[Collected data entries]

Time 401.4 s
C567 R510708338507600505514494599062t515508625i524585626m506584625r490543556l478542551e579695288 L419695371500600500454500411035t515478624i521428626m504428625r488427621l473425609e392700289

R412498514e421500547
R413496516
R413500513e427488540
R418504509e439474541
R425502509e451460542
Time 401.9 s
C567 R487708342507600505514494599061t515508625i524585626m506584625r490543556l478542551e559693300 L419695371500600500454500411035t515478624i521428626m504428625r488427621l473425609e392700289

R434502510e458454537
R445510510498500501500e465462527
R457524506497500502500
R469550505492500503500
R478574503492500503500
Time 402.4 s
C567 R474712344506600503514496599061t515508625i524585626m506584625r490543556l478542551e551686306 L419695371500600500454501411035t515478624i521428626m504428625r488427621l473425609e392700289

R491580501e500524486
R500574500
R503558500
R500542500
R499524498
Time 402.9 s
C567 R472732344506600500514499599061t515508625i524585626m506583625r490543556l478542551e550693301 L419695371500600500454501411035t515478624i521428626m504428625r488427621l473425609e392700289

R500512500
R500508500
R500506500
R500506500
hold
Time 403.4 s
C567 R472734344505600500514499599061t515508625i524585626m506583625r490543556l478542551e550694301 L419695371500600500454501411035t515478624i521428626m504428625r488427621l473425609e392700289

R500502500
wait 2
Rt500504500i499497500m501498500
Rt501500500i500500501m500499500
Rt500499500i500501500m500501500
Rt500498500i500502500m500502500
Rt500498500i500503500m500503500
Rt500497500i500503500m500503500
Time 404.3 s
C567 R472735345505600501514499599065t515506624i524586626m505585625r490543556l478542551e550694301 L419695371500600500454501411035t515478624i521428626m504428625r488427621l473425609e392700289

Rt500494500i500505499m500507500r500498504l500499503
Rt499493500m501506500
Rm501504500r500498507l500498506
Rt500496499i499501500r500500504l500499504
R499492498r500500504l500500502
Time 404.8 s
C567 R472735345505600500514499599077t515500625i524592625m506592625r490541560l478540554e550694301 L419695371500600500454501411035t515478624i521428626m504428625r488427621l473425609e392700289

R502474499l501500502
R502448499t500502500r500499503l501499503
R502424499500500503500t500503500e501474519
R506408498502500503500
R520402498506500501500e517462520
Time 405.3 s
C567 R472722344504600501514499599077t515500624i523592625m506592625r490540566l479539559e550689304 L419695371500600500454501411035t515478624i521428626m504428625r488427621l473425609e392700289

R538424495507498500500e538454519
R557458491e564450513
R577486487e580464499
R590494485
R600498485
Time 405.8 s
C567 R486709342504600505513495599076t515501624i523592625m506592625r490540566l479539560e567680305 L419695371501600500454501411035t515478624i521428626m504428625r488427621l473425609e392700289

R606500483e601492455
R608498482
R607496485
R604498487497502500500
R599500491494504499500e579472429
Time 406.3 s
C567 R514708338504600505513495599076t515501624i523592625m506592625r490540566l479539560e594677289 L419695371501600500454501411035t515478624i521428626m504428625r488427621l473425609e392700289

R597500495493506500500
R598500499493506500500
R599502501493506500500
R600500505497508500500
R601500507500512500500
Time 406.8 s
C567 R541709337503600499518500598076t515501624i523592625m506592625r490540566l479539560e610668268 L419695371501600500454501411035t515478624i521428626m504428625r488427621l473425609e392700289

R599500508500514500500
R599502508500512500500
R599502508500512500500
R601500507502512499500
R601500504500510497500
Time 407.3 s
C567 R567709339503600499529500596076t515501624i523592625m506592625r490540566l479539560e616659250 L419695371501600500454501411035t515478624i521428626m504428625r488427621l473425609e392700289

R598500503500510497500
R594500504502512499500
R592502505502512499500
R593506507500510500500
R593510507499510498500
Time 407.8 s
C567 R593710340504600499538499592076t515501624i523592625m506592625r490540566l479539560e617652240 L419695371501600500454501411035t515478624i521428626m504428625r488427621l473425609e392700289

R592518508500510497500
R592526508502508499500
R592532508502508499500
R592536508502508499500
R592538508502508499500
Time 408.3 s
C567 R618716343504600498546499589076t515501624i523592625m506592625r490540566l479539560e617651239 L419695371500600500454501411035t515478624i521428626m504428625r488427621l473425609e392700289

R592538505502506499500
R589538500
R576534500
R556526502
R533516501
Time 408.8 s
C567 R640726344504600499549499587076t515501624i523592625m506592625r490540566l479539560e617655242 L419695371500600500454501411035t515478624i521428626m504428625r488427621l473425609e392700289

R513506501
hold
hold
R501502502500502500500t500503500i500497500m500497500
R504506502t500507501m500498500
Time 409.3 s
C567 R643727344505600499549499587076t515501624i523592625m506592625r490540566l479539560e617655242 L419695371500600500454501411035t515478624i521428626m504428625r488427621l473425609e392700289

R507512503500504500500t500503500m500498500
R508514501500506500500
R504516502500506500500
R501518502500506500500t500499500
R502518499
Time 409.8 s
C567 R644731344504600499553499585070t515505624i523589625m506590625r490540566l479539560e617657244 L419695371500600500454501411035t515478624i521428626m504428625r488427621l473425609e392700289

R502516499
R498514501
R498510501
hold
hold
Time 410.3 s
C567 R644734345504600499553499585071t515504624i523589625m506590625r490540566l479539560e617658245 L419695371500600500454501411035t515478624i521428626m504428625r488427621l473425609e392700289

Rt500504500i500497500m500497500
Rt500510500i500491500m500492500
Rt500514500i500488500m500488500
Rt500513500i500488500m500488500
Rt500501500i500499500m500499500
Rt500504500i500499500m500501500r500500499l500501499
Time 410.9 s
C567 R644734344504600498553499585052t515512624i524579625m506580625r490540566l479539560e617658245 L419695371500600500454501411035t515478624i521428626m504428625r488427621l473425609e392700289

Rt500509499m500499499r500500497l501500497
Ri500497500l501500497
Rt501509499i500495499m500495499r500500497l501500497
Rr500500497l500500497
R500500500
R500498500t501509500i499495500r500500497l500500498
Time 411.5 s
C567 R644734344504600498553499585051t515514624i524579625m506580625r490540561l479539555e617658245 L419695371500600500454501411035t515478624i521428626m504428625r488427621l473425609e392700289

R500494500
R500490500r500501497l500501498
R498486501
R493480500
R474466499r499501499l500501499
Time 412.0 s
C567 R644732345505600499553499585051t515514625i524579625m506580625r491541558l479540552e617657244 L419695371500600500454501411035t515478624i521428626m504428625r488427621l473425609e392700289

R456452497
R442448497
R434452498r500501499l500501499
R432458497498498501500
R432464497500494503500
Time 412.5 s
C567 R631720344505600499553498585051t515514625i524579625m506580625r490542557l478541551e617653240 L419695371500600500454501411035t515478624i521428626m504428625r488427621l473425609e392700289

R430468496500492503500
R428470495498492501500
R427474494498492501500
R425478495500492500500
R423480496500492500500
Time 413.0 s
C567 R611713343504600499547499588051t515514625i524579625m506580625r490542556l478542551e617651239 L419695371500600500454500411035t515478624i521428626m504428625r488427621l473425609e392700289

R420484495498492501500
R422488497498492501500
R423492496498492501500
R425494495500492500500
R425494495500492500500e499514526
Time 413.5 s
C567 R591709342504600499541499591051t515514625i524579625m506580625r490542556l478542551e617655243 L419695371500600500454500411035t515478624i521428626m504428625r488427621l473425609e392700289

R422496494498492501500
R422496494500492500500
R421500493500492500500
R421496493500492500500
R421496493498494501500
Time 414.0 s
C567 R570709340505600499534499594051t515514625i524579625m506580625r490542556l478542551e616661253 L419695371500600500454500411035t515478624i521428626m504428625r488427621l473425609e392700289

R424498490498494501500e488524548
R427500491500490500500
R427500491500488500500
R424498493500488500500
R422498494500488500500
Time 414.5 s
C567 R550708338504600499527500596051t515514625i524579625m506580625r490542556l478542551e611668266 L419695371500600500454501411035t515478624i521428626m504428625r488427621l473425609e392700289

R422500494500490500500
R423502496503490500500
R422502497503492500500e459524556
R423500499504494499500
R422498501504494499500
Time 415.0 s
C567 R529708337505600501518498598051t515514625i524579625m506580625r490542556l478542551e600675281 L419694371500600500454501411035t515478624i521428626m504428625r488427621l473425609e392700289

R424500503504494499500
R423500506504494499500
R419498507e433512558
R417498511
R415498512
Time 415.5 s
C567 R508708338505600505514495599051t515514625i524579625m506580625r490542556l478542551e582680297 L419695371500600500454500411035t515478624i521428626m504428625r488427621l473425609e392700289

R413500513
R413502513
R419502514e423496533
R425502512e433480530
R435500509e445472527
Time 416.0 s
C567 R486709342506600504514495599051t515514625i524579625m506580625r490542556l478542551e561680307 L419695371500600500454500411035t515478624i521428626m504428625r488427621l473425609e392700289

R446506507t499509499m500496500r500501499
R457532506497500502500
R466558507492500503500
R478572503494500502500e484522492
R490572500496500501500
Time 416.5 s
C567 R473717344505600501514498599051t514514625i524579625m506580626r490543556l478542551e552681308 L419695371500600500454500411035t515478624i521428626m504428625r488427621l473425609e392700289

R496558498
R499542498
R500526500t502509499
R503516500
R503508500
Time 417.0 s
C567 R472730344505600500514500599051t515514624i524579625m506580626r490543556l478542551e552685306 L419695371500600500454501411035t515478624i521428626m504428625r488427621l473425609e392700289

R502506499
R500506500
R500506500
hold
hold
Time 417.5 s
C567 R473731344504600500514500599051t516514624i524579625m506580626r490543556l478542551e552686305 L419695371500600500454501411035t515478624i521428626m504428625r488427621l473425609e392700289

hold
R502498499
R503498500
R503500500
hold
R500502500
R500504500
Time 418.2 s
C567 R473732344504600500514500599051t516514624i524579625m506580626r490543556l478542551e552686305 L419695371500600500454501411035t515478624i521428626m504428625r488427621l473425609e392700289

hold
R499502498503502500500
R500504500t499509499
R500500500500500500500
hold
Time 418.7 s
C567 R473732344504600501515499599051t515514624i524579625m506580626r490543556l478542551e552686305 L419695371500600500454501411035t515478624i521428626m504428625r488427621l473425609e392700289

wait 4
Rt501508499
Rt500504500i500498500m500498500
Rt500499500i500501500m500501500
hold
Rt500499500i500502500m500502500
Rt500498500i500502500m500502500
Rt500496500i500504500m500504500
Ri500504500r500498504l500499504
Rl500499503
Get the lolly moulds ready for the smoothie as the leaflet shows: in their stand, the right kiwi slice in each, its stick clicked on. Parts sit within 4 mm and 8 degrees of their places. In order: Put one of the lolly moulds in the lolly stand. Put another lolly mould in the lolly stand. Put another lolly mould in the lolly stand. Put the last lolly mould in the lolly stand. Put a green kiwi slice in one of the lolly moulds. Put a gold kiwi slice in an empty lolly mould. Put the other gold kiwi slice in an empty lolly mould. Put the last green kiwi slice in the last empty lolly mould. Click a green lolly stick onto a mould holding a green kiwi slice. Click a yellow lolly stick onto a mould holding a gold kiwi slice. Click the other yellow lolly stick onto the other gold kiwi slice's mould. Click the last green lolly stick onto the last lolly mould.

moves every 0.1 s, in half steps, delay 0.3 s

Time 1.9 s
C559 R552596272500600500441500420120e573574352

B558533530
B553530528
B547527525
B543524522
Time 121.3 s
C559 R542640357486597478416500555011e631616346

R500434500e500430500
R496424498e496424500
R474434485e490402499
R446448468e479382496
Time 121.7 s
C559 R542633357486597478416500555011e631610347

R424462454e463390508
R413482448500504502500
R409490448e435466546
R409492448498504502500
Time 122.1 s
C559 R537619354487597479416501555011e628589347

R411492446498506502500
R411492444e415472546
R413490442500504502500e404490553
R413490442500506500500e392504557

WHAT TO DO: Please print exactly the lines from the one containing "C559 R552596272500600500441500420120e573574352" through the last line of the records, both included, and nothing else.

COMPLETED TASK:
C559 R552596272500600500441500420120e573574352

B558533530
B553530528
B547527525
B543524522
Time 121.3 s
C559 R542640357486597478416500555011e631616346

R500434500e500430500
R496424498e496424500
R474434485e490402499
R446448468e479382496
Time 121.7 s
C559 R542633357486597478416500555011e631610347

R424462454e463390508
R413482448500504502500
R409490448e435466546
R409492448498504502500
Time 122.1 s
C559 R537619354487597479416501555011e628589347

R411492446498506502500
R411492444e415472546
R413490442500504502500e404490553
R413490442500506500500e392504557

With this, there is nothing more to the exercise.